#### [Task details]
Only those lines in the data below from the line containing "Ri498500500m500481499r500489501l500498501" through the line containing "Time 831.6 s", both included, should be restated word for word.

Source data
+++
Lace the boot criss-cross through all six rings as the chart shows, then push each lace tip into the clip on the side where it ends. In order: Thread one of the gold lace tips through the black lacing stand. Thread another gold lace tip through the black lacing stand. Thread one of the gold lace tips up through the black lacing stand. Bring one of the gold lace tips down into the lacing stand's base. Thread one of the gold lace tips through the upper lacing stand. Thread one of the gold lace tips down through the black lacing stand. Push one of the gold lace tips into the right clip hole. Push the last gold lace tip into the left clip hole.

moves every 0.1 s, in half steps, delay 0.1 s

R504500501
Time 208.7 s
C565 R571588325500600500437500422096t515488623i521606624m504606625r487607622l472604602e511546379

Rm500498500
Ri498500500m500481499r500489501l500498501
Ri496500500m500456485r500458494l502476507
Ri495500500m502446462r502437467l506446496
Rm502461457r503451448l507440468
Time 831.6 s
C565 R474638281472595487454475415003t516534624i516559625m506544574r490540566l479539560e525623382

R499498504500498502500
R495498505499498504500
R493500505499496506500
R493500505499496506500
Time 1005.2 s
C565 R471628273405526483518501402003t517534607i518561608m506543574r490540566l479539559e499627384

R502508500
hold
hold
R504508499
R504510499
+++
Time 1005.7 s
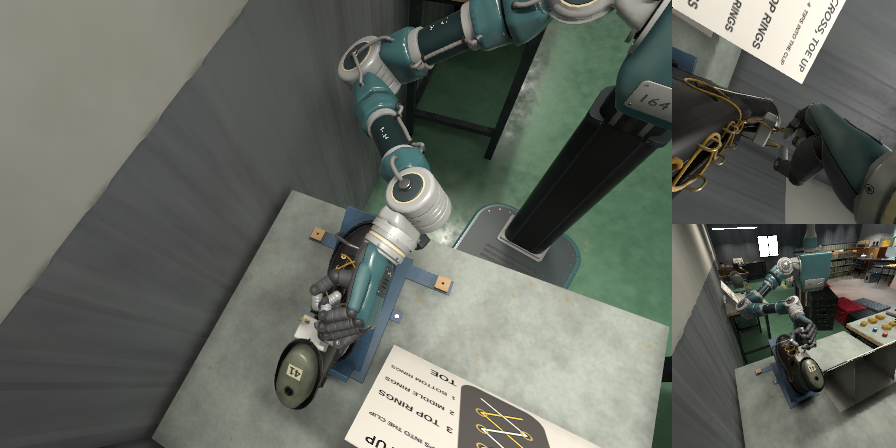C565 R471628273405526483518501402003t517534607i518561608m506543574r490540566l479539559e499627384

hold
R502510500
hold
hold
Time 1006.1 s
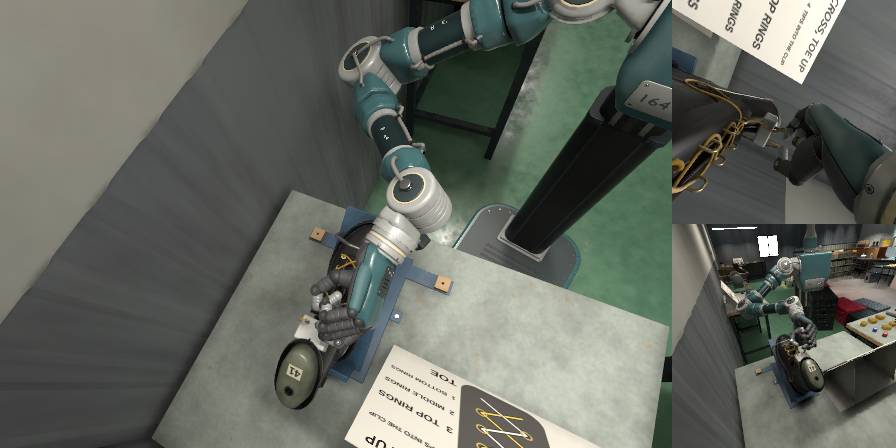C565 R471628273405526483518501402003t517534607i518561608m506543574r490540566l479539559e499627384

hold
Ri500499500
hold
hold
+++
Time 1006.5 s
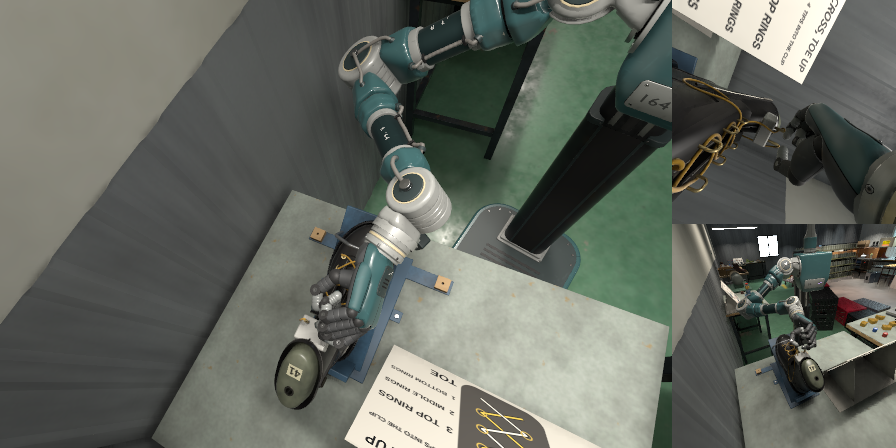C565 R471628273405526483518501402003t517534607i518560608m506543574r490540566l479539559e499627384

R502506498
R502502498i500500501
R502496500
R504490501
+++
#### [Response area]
Ri498500500m500481499r500489501l500498501
Ri496500500m500456485r500458494l502476507
Ri495500500m502446462r502437467l506446496
Rm502461457r503451448l507440468
Time 831.6 s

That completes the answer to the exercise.